May 30 Daily Devotional

Day 150: Psalm 64

John Calvin

But God will shoot them with arrows; suddenly they will be struck down. The Psalmist now congratulates himself in the confident persuasion that his prayers have not been without effect, but already answered. Though there was no appearance of God’s approaching judgment, he declares that it would suddenly be executed; and in this he affords a remarkable proof of his faith. He saw the wicked hardening themselves in their prosperity, and presuming upon impunity from the divine connivance and forbearance; but instead of yielding to discouragement, he was borne up by the belief that God, according to his usual mode of procedure with the wicked, would visit them at an unexpected moment, when they were flattering themselves with having escaped, and were indulging in extravagant confidence.

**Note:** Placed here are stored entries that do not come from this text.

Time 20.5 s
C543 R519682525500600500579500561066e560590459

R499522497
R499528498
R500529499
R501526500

It is a consideration which should comfort us, when subjected to long-continued trial, that God, in delaying to punish the ungodly, does so with the express design of afterwards inflicting judgments of a more condign description upon them, and when they shall say, “Peace and safety,” he would overwhelm them with sudden destruction (Jer. 8:11).

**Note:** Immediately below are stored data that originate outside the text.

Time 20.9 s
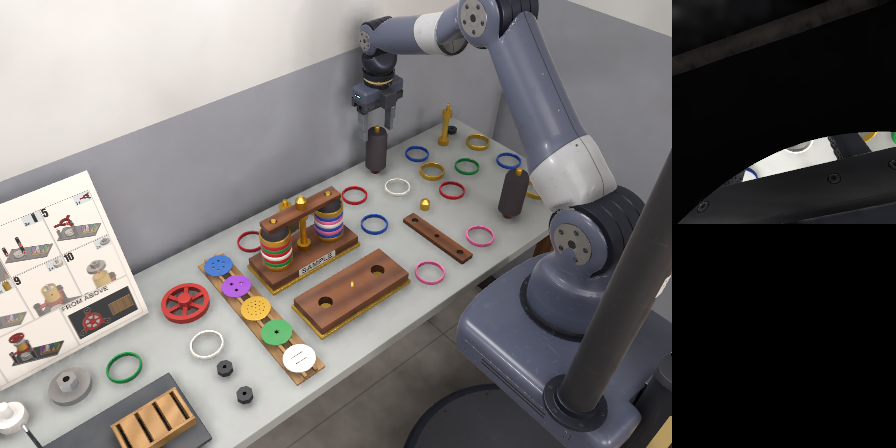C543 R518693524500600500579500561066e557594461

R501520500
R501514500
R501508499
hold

He will turn their own tongues against them and bring them to ruin; all who see them will shake their heads in scorn. Pursuing the same subject, he remarks, that the poison concocted in their secret counsels, and which they revealed with their tongues, would prove to have a deadly effect upon themselves. The sentiment is the same with that expressed elsewhere by another figure, when they are said to be caught in their own snares, and to fall into the pit which they have digged themselves (Ps. 57:6). It is just that Heaven should make the mischiefs which they had devised against innocent and upright men to recoil upon their own heads. The judgment is one which we see repeatedly and daily exemplified before our eyes, and yet we find much difficulty in believing that it can take place. We should feel ourselves bound the more to impress the truth upon our hearts, that God is ever watching, as it were, his opportunity of converting the stratagems of the wicked into means just as completely effective of their destruction, as if they had intentionally employed them for that end. In the close of the verse, to point out the striking severity of their punishment, it is said that all who saw them should flee away. The knowledge of what God had so signally wrought would extend far and wide.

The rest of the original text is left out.